Diretor de WALL-E teve o crescimento da Amazon e da Apple como inspiração

Por Rafael Arbulu | 17 de Fevereiro de 2020 às 22h50

Andrew Stanton é uma lenda na Pixar: o diretor de WALL-E criou uma obra-prima que até hoje é referência no universo da animação cinematográfica. E olha que o filme saiu em junho de 2008. Falando ao podcast It Happened in Hollywood, do site Hollywood Reporter, Stanton detalhou um pouco mais sobre o que o levou a criar a película, inclusive creditando a Apple e a Amazon pela inspiração de toda a ambientação ecológica da narrativa do filme.

"Era uma coisa bem lógica na época...estamos falando de 2005 ou 2006, e isso me levou à toda a ciência por trás das escolhas ambientais e sociológicas que eu fiz”, ele explicou ao podcast. “Eu meio que fui na ideia do que estava acontecendo ao meu redor: a gente tinha entre duas e 12 caixas da Amazon chegando à minha porta, dia sim, dia não. Eu comecei a pensar ‘pra onde vai toda essa m****?”

Para quem não teve a oportunidade de assistí-la, WALL-E é uma animação criada pela Pixar (o mesmo estúdio por trás de Toy Story) que conta a história do último robô na Terra no futuro distante, no filme retratado como um planeta devastado por questões ambientais pertinentes ao consumo excessivo da raça humana — raça esta que ascendeu ao espaço, enveredada em tecnologia de última geração. O robô que dá nome ao filme é uma das máquinas coletoras de lixo que ficaram no planeta, no intuito de, talvez, um dia, torná-lo habitável de novo. É uma analogia bem forte sobre o desperdício e seu impacto no meio ambiente, bem como o quanto o consumo tecnológico em excesso nos priva de relações humanas.
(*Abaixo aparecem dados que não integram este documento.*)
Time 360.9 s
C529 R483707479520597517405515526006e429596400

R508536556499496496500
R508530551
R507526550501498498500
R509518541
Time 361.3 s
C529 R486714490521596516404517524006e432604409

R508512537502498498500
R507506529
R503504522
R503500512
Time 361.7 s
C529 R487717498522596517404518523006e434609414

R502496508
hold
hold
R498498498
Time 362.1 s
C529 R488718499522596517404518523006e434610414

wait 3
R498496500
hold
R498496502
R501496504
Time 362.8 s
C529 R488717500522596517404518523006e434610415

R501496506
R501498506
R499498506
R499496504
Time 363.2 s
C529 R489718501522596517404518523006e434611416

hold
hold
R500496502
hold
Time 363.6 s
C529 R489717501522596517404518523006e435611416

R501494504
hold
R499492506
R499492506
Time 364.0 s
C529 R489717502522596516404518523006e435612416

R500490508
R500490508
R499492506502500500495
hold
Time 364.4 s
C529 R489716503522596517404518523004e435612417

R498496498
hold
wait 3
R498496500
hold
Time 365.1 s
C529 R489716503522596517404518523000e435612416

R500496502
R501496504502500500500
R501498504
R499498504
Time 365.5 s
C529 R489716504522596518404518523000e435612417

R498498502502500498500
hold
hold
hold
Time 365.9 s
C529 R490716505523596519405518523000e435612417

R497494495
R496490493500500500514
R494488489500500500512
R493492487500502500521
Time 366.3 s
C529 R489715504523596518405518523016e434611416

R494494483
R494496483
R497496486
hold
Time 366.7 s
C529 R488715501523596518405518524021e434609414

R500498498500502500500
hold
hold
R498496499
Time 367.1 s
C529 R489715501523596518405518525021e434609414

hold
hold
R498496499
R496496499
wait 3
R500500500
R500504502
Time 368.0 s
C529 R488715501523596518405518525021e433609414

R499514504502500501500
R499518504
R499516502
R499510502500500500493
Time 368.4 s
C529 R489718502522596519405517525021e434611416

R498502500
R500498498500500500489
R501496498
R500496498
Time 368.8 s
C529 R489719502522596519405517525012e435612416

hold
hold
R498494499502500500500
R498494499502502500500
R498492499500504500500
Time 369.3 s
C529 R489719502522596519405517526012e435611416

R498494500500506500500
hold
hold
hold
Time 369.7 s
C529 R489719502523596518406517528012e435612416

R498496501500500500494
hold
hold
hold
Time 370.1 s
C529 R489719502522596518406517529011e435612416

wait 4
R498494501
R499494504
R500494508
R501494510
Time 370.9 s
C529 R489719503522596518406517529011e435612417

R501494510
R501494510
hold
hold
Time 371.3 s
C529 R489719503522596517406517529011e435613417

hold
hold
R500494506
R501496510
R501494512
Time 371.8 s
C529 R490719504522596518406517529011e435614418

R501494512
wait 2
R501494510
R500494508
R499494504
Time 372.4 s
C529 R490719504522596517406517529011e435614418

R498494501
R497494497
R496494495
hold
Sobre esse último ponto, aliás, Stanton também tirou inspiração em outra grande empresa: “O iPhone saiu em 2006 [nota lateral: na verdade, o iPhone original chegou em 2007], dois anos antes do filme sair. Eu fui literalmente uma das primeiras pessoas a ter um iPhone antes de ele chegar para o mundo oficialmente por que o Steve [Jobs] era o nosso chefe. Eu comecei a brincar com ele e comecei a pensar ‘Por que isso é tão familiar? Isso é basicamente o futuro e não deveria haver nada nesse aparelho que fosse familiar’. Era a sua capacidade viciante”, Stanton se recorda.

Steve Jobs, dentro de um momento em que deixou a Apple, adquiriu a divisão de computação gráfica da Lucasfilme, renomeou-a "Pixar Animation Studios" e trabalhou como seu CEO até a aquisição da empresa pela Disney, em 2006.

O iPhone original (chamado depois de "iPhone 2G") e Steve Jobs, falecido CEO da Apple e ex-CEO da Pixar: caráter viciante do então mais avançado smartphone do mundo inspirou aspectos que levaram à criação da animação WALL-E, uma das mais celebradas da Pixar

De fato, uma boa parte do filme mostra como os humanos do futuro sequer andam com as próprias pernas, se locomovendo por meio de cadeiras e conversando entre si por visores do que hoje se convém chamar de “realidade aumentada”. Uma seção específica mostra como os humanos reagem com estranheza ao terem que interagir com outros pessoalmente, no famoso “olho-no-olho”.

Outras anedotas interessantes de Stanton: o visual do robô WALL-E veio de uma partida de beisebol em que ele estava com dificuldades de ver uma jogada em particular, então colocou um binóculo em cima de uma caixa. Isso levou à aparência “zoiúda e quadrada” do protagonista.